Bootstrap Sampling Rate Greater than 1.0 May Improve Random Forest Performance

TL;DR

This study demonstrates that using a bootstrap sampling rate greater than 1.0 in random forests can significantly improve classification accuracy, challenging previous assumptions about the inefficacy of larger sample sizes.

Contribution

The paper provides empirical evidence that higher bootstrap rates than 1.0 can enhance RF performance and identifies data characteristics as key factors influencing the optimal rate.

Findings

Higher BR values lead to statistically significant accuracy improvements.

Optimal BR depends mainly on dataset characteristics.
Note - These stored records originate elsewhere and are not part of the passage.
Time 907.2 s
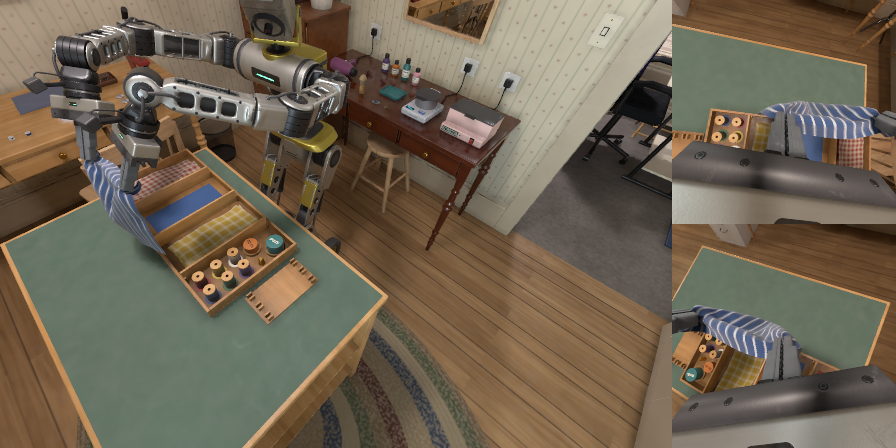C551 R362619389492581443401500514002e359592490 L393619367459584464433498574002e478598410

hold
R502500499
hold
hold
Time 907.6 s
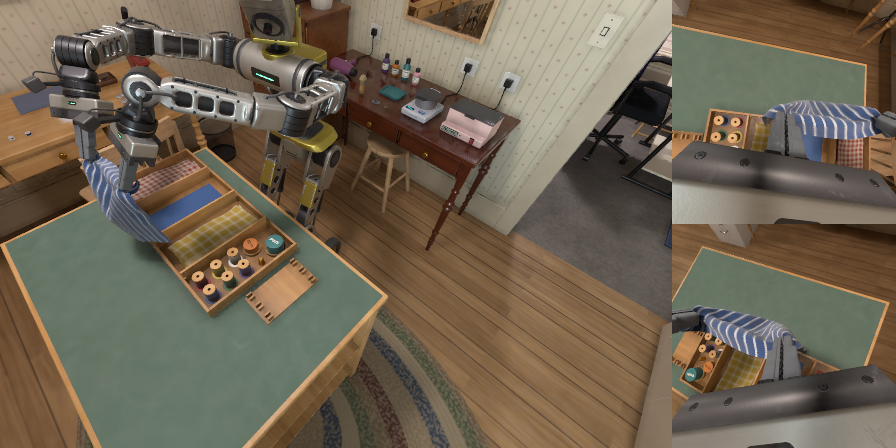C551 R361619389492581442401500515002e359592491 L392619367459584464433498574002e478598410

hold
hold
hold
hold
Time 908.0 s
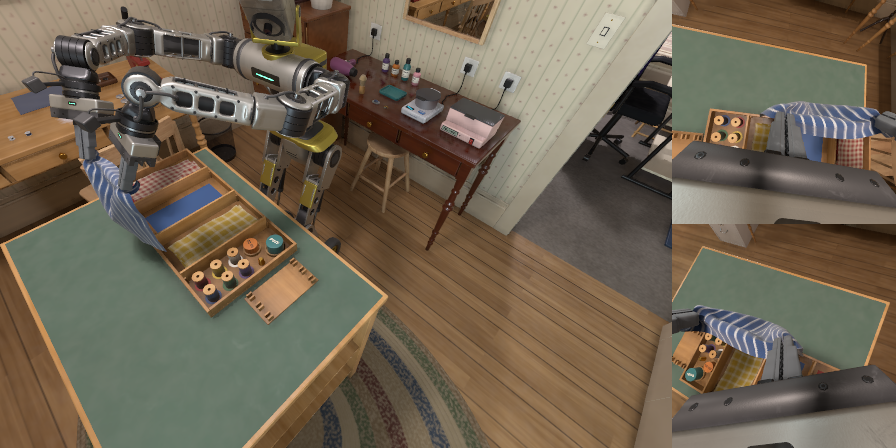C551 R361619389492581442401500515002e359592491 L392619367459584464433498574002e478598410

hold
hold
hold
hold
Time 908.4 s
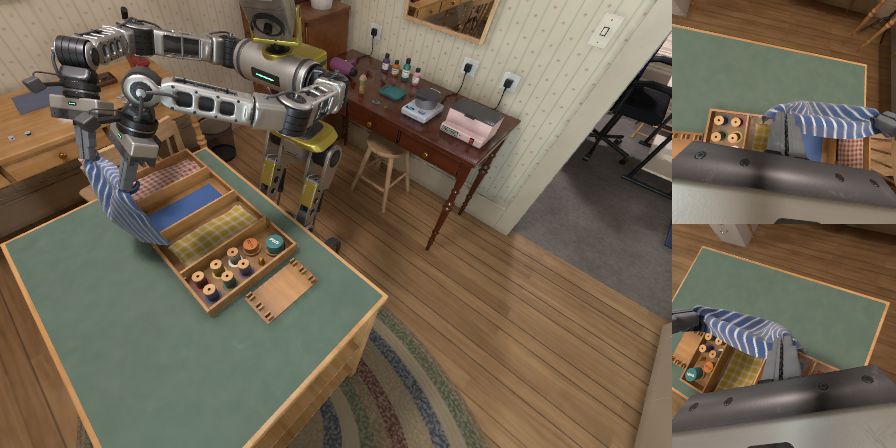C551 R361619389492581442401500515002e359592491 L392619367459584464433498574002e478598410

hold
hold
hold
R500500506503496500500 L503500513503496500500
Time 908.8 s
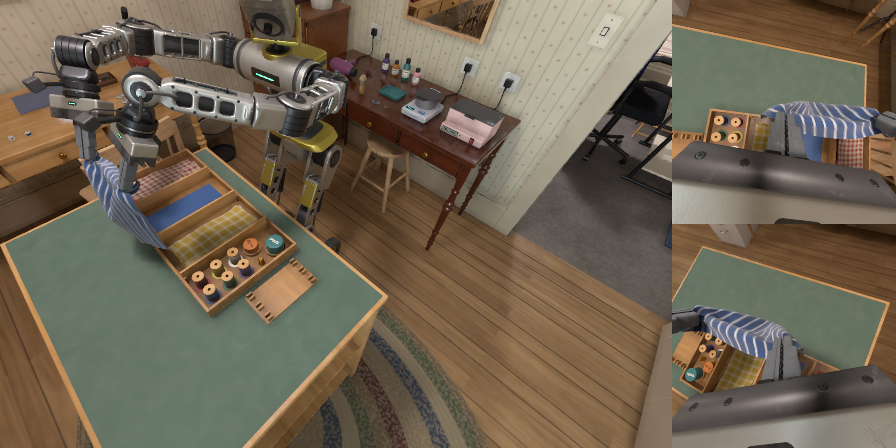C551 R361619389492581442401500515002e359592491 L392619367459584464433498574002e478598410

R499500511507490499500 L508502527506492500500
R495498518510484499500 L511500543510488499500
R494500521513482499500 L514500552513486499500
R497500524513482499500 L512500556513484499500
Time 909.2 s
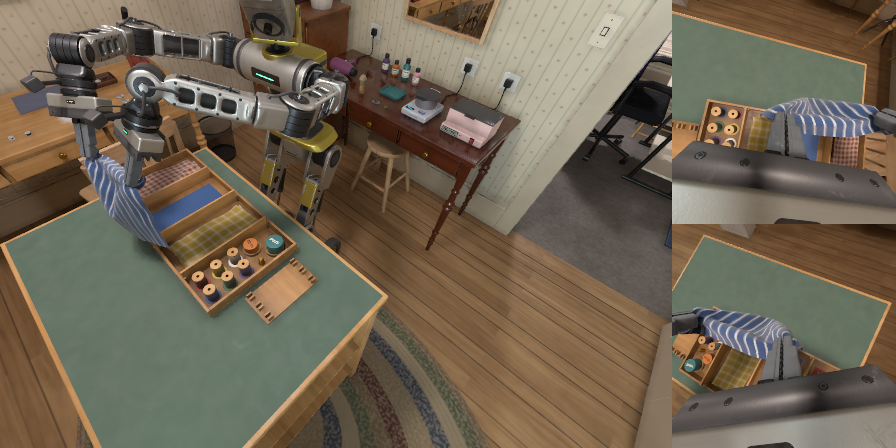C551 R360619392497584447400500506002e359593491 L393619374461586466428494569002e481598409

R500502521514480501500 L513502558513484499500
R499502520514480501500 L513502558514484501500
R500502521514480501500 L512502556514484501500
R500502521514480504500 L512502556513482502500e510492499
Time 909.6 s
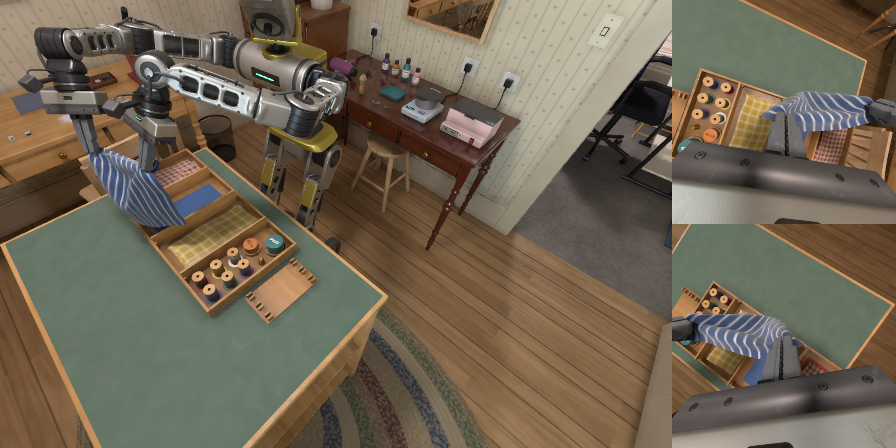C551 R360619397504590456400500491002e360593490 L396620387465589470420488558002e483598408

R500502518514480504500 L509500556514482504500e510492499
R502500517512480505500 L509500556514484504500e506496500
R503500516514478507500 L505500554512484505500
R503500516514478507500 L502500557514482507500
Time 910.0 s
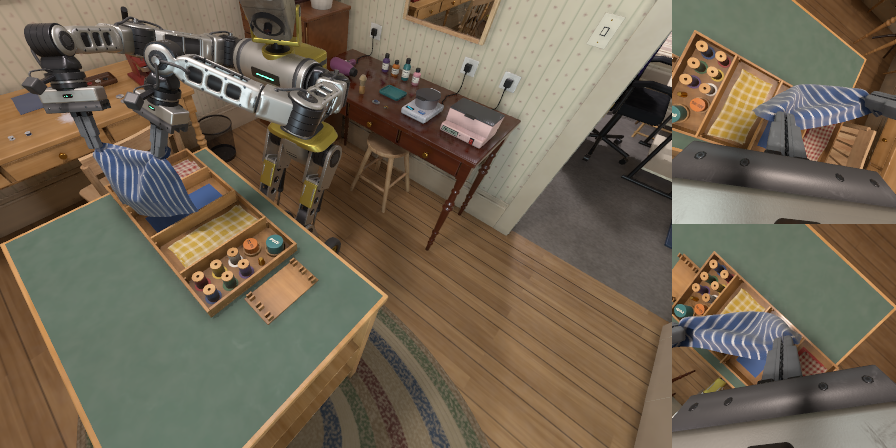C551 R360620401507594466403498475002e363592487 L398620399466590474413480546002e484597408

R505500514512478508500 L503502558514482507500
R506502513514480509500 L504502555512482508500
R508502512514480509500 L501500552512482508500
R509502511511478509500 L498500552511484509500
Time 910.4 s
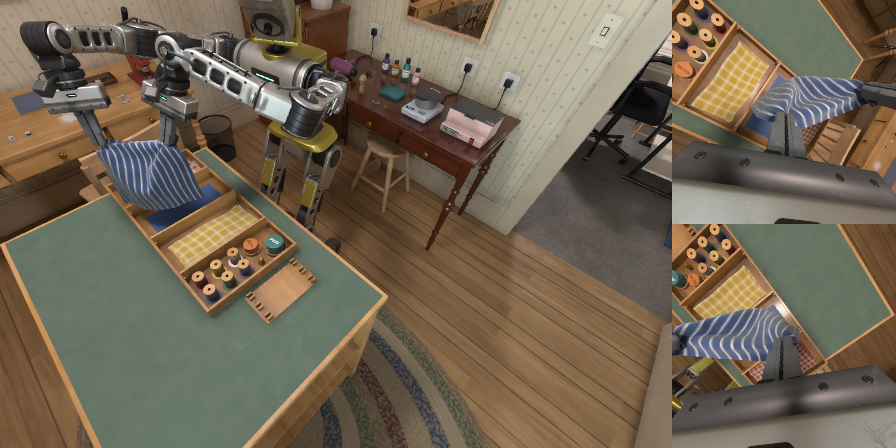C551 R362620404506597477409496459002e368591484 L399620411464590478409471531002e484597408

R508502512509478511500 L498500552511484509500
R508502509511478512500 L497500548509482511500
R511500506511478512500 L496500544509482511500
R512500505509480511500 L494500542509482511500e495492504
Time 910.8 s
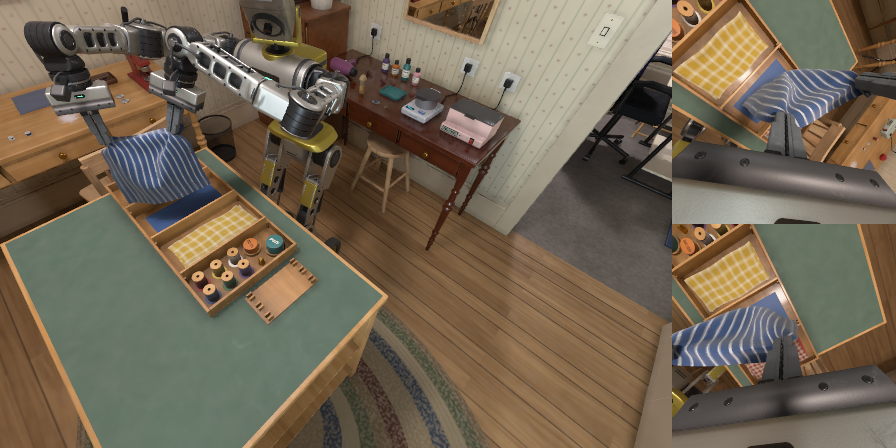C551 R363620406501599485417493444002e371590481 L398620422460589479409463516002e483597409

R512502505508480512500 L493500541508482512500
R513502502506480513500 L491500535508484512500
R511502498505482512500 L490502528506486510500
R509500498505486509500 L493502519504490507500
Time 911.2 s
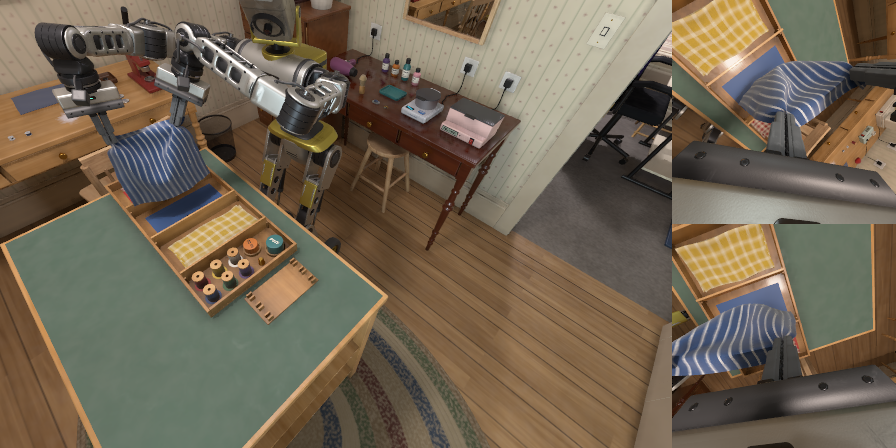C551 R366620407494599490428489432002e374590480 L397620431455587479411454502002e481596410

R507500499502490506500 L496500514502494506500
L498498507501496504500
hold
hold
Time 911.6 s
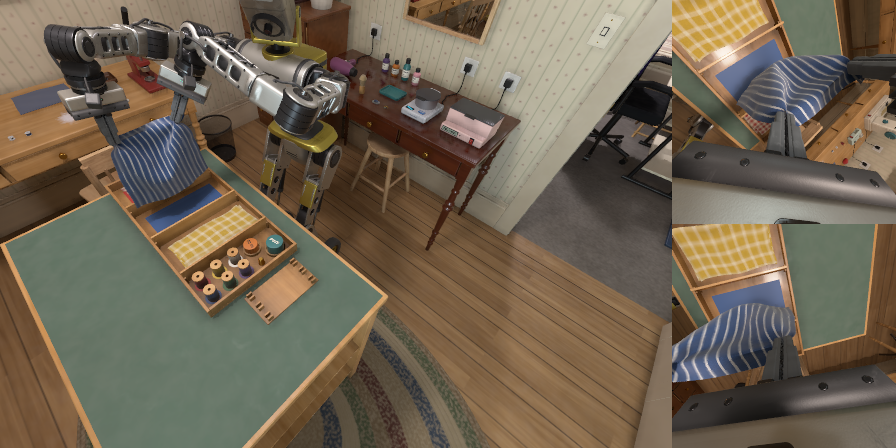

Analysis of leaf structures reveals how BR influences tree complexity.

Abstract

Random forests (RFs) utilize bootstrap sampling to generate individual training sets for each component tree by sampling with replacement, with the sample size typically equal to that of the original training set ($N$). Previous research indicates that drawing fewer than $N$ observations can also yield satisfactory results. The ratio of the number of observations in each bootstrap sample to the total number of training instances is referred to as the bootstrap rate (BR). Sampling more than $N$ observations (BR $>$ 1.0) has been explored only to a limited extent and has generally been considered ineffective. In this paper, we revisit this setup using 36 diverse datasets, evaluating BR values ranging from 1.2 to 5.0. Contrary to previous findings, we show that higher BR values can lead to statistically significant improvements in classification accuracy compared to standard settings (BR $\leq$ 1.0). Furthermore, we analyze how BR affects the leaf structure of decision trees within the RF and investigate factors influencing the optimal BR. Our results indicate that the optimal BR is primarily determined by the characteristics of the data set rather than the RF hyperparameters.